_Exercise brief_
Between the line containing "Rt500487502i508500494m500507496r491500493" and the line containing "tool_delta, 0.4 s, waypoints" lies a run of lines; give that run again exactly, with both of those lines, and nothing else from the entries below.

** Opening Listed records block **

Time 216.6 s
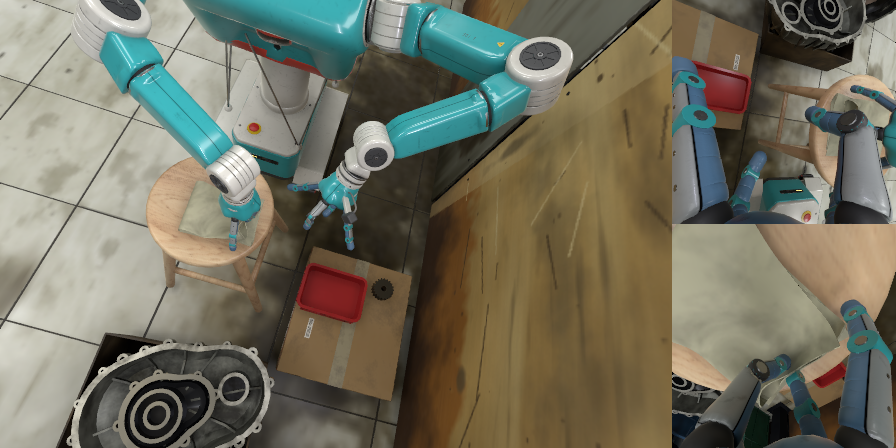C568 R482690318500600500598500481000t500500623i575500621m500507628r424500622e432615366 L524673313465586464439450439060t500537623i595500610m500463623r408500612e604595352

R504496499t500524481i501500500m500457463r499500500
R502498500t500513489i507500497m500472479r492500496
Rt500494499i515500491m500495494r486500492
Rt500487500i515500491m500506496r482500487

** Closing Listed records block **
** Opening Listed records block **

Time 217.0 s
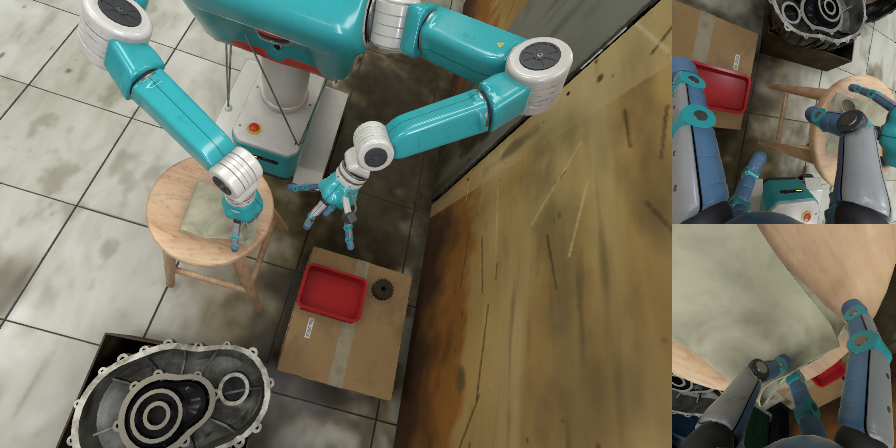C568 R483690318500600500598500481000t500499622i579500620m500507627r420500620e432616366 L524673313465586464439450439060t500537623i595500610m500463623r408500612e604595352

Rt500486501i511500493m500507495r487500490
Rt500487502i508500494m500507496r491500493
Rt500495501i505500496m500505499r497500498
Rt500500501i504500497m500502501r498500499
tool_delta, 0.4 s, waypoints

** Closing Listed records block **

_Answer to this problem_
Rt500487502i508500494m500507496r491500493
Rt500495501i505500496m500505499r497500498
Rt500500501i504500497m500502501r498500499
tool_delta, 0.4 s, waypoints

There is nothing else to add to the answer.